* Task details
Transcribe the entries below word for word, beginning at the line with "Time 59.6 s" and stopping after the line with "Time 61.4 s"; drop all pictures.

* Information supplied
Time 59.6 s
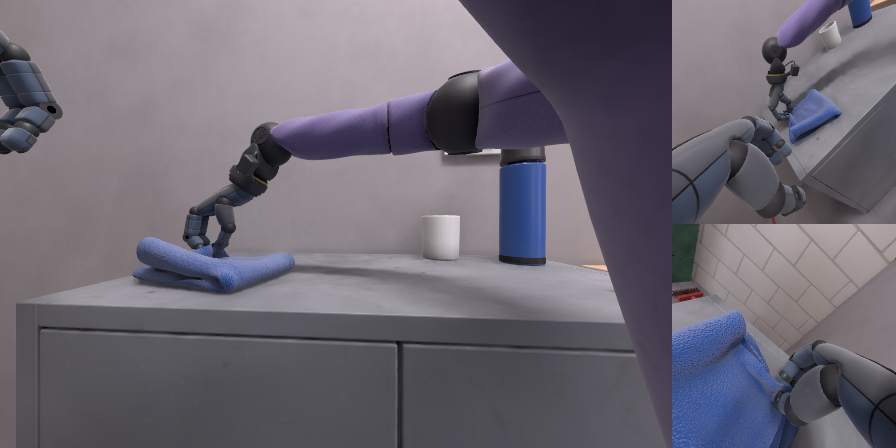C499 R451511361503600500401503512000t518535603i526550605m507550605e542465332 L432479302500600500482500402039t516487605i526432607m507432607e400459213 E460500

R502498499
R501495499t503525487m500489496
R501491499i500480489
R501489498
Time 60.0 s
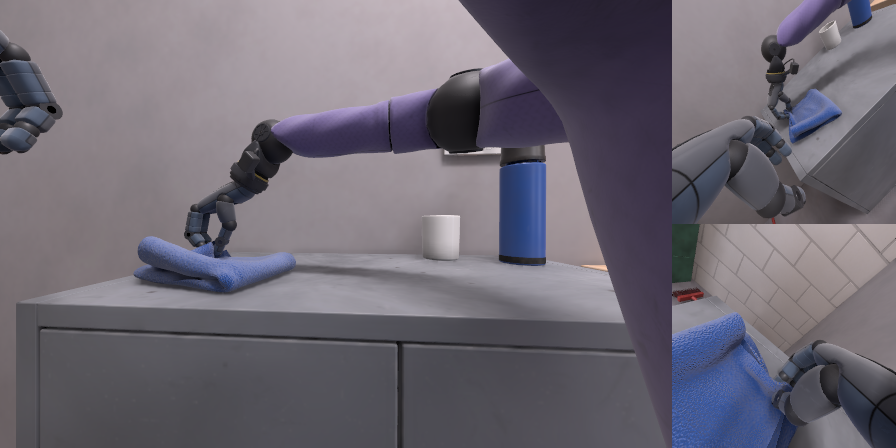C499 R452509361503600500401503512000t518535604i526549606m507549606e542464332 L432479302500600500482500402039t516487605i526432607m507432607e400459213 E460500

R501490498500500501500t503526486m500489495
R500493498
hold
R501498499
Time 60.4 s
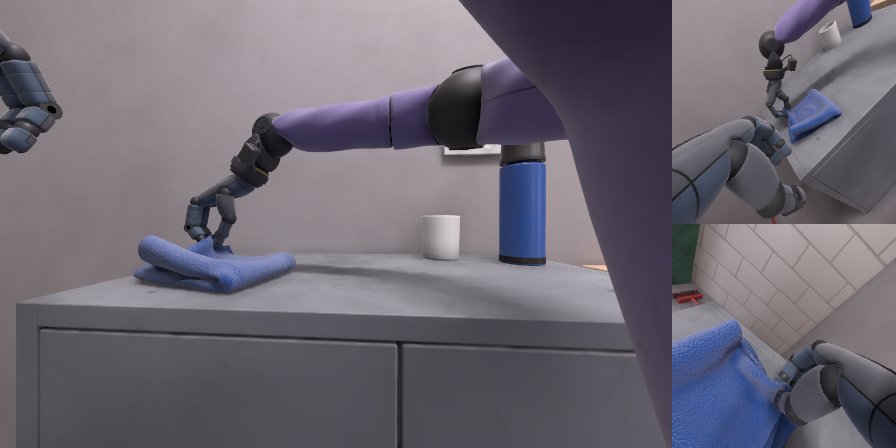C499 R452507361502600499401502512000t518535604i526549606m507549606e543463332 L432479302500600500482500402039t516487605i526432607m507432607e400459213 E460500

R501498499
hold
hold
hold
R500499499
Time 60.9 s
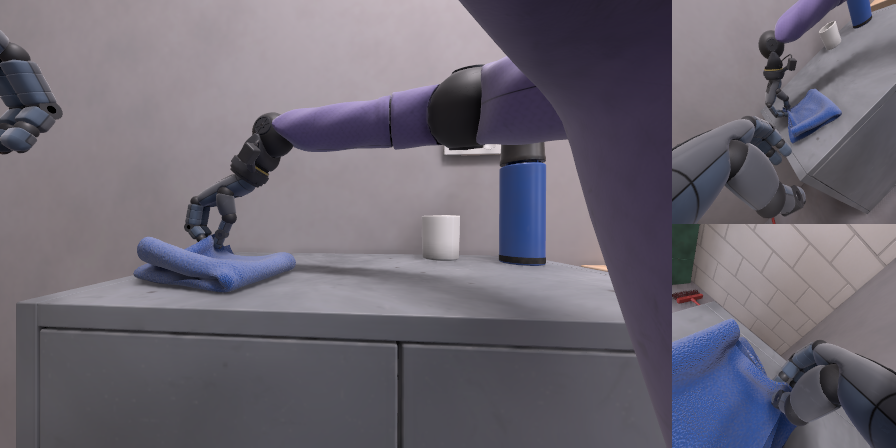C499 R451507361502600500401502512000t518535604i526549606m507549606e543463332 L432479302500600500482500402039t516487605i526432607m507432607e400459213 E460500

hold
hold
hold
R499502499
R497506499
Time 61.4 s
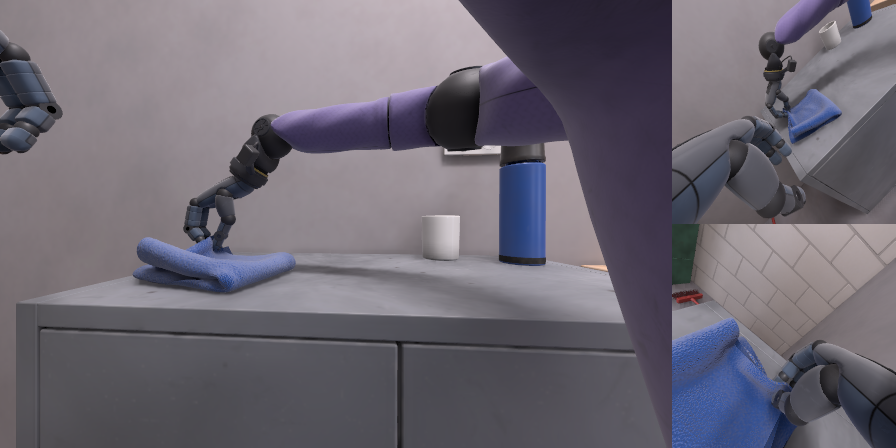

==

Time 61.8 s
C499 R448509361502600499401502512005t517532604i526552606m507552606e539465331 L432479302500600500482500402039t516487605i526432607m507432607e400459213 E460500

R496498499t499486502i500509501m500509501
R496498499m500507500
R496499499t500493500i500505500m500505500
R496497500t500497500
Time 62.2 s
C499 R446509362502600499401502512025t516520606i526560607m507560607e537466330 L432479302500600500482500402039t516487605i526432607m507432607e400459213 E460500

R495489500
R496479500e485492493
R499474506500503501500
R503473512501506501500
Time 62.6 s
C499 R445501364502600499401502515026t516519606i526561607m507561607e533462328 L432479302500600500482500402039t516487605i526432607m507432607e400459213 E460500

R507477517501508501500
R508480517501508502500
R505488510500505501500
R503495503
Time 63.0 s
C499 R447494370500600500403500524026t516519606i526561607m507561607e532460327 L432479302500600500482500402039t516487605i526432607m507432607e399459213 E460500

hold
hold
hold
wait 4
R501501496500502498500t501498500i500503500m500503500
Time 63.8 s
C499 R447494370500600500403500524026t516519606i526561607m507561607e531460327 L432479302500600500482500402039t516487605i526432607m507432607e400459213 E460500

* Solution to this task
Time 59.6 s
C499 R451511361503600500401503512000t518535603i526550605m507550605e542465332 L432479302500600500482500402039t516487605i526432607m507432607e400459213 E460500

R502498499
R501495499t503525487m500489496
R501491499i500480489
R501489498
Time 60.0 s
C499 R452509361503600500401503512000t518535604i526549606m507549606e542464332 L432479302500600500482500402039t516487605i526432607m507432607e400459213 E460500

R501490498500500501500t503526486m500489495
R500493498
hold
R501498499
Time 60.4 s
C499 R452507361502600499401502512000t518535604i526549606m507549606e543463332 L432479302500600500482500402039t516487605i526432607m507432607e400459213 E460500

R501498499
hold
hold
hold
R500499499
Time 60.9 s
C499 R451507361502600500401502512000t518535604i526549606m507549606e543463332 L432479302500600500482500402039t516487605i526432607m507432607e400459213 E460500

hold
hold
hold
R499502499
R497506499
Time 61.4 s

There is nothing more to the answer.